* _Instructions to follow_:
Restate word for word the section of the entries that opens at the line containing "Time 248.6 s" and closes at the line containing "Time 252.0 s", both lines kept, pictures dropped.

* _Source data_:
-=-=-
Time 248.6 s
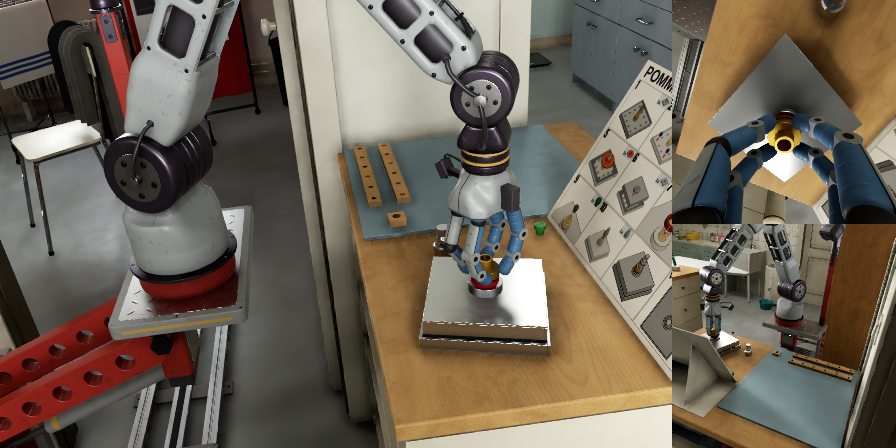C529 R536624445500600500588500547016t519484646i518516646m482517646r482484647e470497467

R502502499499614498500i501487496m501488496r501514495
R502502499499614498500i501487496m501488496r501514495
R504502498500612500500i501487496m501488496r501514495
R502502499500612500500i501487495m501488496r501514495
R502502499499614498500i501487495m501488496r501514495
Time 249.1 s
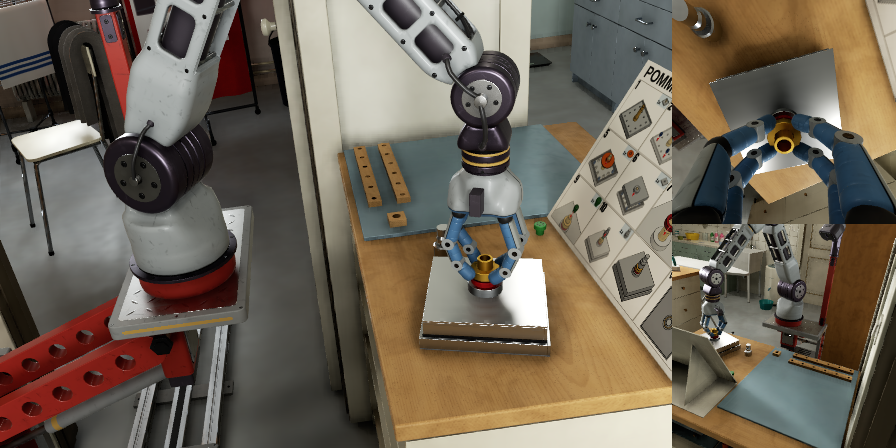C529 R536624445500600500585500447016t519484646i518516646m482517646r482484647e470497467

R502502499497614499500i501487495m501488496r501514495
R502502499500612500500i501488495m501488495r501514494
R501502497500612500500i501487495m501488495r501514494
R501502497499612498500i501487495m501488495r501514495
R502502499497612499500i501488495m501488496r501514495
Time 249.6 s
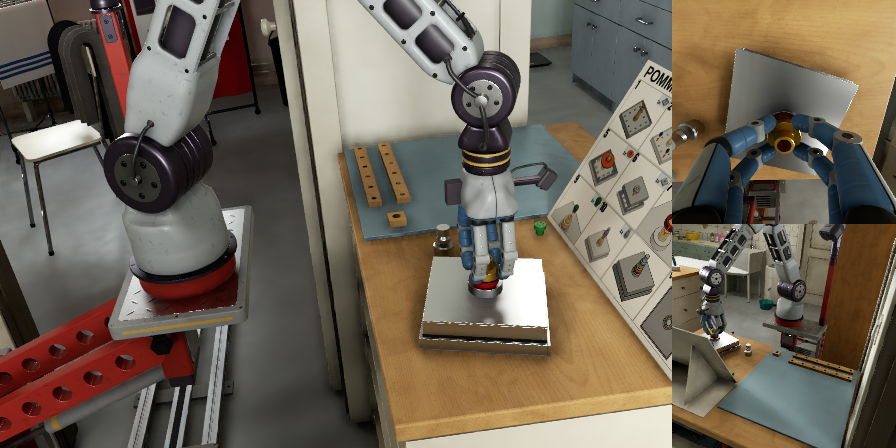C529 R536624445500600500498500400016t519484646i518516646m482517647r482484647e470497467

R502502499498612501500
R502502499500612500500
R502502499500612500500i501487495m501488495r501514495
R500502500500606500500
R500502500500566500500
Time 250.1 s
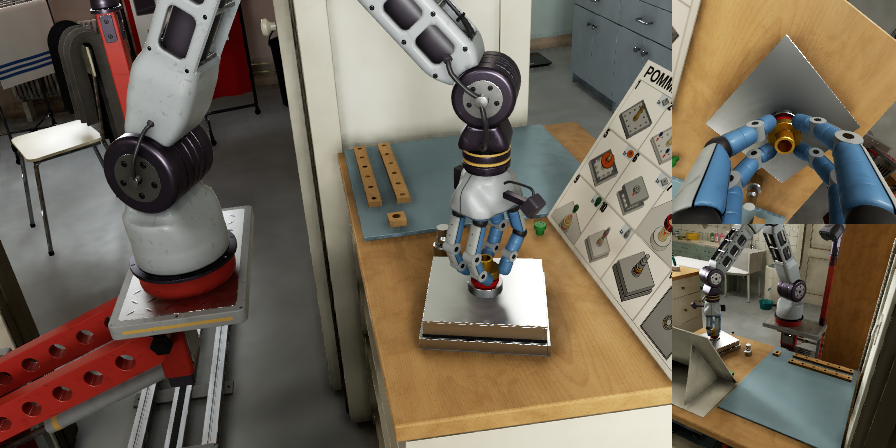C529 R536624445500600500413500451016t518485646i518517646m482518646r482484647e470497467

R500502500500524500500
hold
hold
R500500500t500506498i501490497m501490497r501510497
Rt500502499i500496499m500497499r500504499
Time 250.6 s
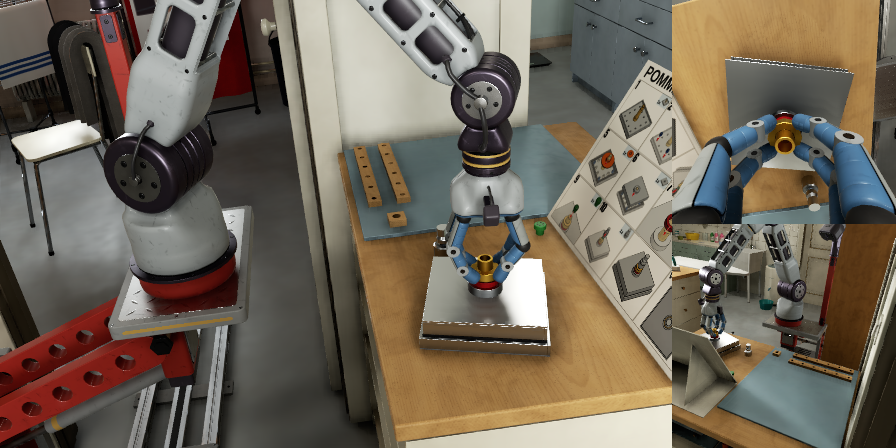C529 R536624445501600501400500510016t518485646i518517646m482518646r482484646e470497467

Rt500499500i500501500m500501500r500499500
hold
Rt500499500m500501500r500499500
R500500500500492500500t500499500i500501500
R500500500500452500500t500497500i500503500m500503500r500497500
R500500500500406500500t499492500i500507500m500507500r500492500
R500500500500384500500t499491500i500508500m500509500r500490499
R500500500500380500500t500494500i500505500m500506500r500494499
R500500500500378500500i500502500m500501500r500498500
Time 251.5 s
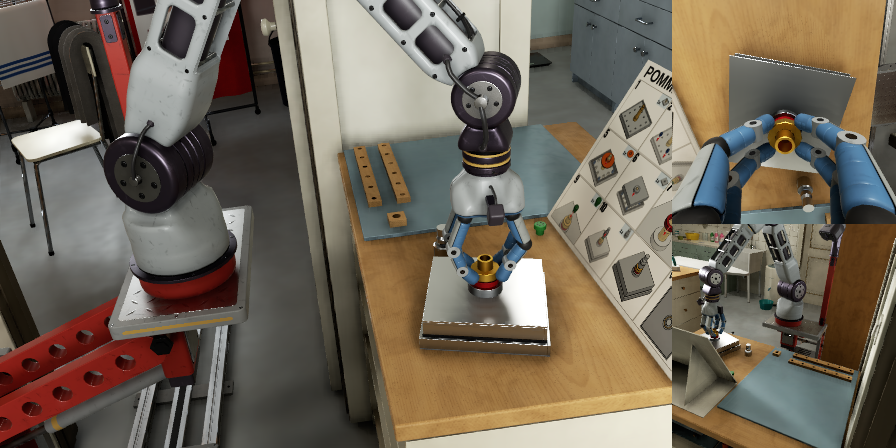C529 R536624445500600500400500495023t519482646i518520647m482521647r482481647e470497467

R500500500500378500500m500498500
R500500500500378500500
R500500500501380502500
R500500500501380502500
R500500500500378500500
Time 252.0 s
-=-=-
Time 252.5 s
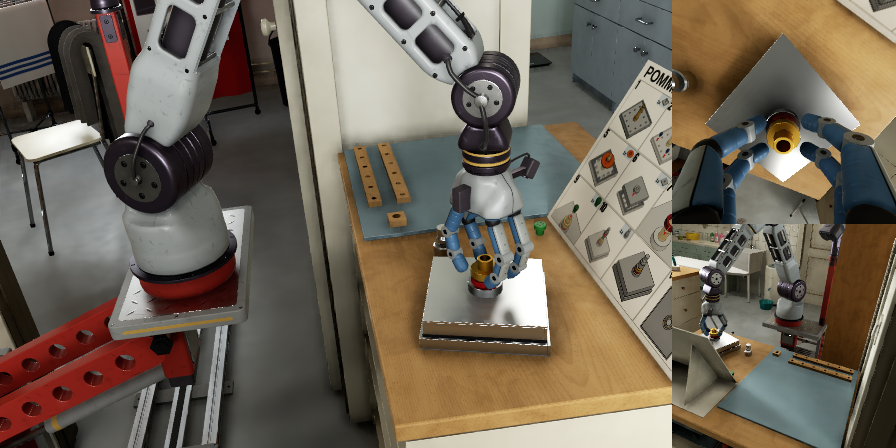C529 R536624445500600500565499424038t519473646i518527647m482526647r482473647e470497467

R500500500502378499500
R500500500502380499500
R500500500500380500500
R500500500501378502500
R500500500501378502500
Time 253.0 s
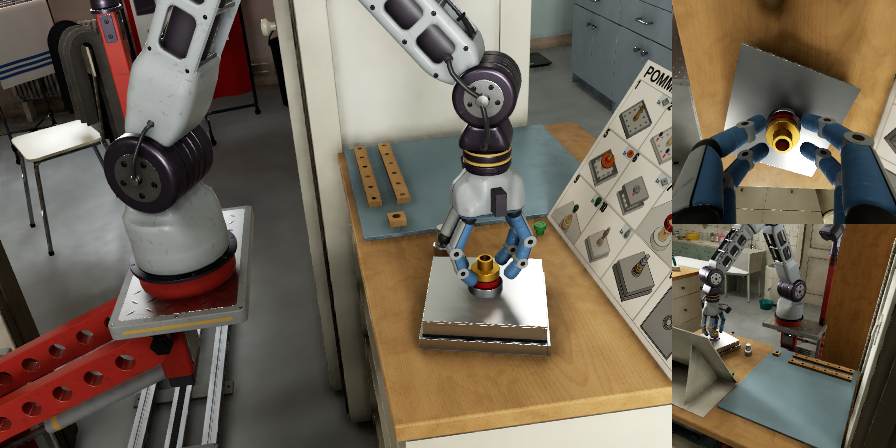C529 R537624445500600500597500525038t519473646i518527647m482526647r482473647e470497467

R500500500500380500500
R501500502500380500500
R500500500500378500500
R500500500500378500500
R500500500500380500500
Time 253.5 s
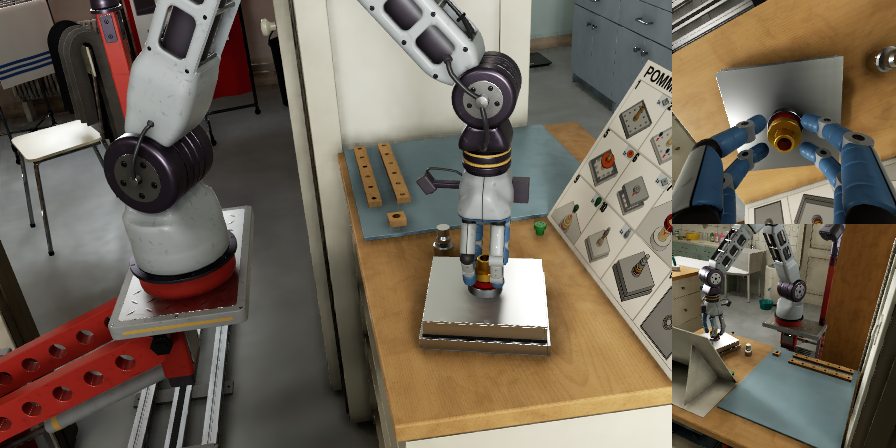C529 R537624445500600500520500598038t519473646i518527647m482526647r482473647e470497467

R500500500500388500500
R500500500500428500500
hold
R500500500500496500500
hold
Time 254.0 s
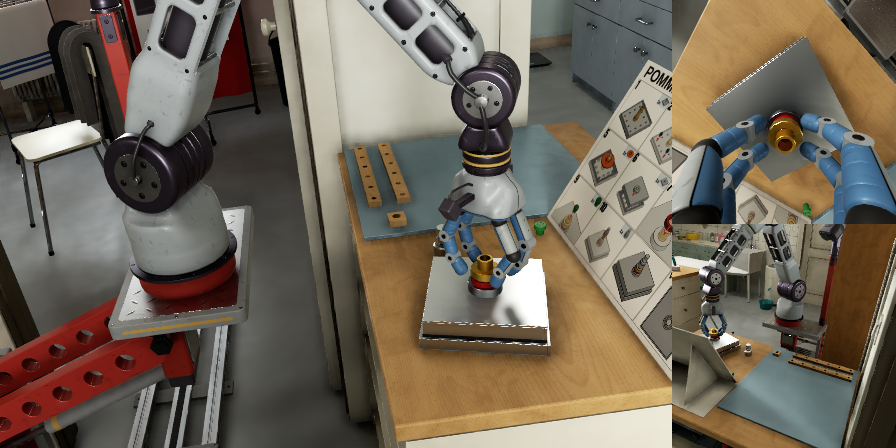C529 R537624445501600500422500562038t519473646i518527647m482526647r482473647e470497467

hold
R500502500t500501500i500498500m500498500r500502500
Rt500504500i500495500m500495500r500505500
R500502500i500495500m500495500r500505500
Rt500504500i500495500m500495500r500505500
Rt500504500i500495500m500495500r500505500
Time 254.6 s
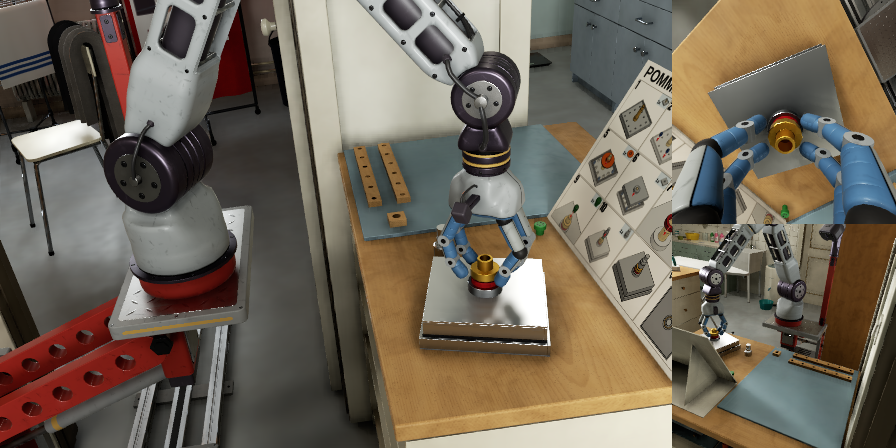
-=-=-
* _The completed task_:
Time 248.6 s
C529 R536624445500600500588500547016t519484646i518516646m482517646r482484647e470497467

R502502499499614498500i501487496m501488496r501514495
R502502499499614498500i501487496m501488496r501514495
R504502498500612500500i501487496m501488496r501514495
R502502499500612500500i501487495m501488496r501514495
R502502499499614498500i501487495m501488496r501514495
Time 249.1 s
C529 R536624445500600500585500447016t519484646i518516646m482517646r482484647e470497467

R502502499497614499500i501487495m501488496r501514495
R502502499500612500500i501488495m501488495r501514494
R501502497500612500500i501487495m501488495r501514494
R501502497499612498500i501487495m501488495r501514495
R502502499497612499500i501488495m501488496r501514495
Time 249.6 s
C529 R536624445500600500498500400016t519484646i518516646m482517647r482484647e470497467

R502502499498612501500
R502502499500612500500
R502502499500612500500i501487495m501488495r501514495
R500502500500606500500
R500502500500566500500
Time 250.1 s
C529 R536624445500600500413500451016t518485646i518517646m482518646r482484647e470497467

R500502500500524500500
hold
hold
R500500500t500506498i501490497m501490497r501510497
Rt500502499i500496499m500497499r500504499
Time 250.6 s
C529 R536624445501600501400500510016t518485646i518517646m482518646r482484646e470497467

Rt500499500i500501500m500501500r500499500
hold
Rt500499500m500501500r500499500
R500500500500492500500t500499500i500501500
R500500500500452500500t500497500i500503500m500503500r500497500
R500500500500406500500t499492500i500507500m500507500r500492500
R500500500500384500500t499491500i500508500m500509500r500490499
R500500500500380500500t500494500i500505500m500506500r500494499
R500500500500378500500i500502500m500501500r500498500
Time 251.5 s
C529 R536624445500600500400500495023t519482646i518520647m482521647r482481647e470497467

R500500500500378500500m500498500
R500500500500378500500
R500500500501380502500
R500500500501380502500
R500500500500378500500
Time 252.0 s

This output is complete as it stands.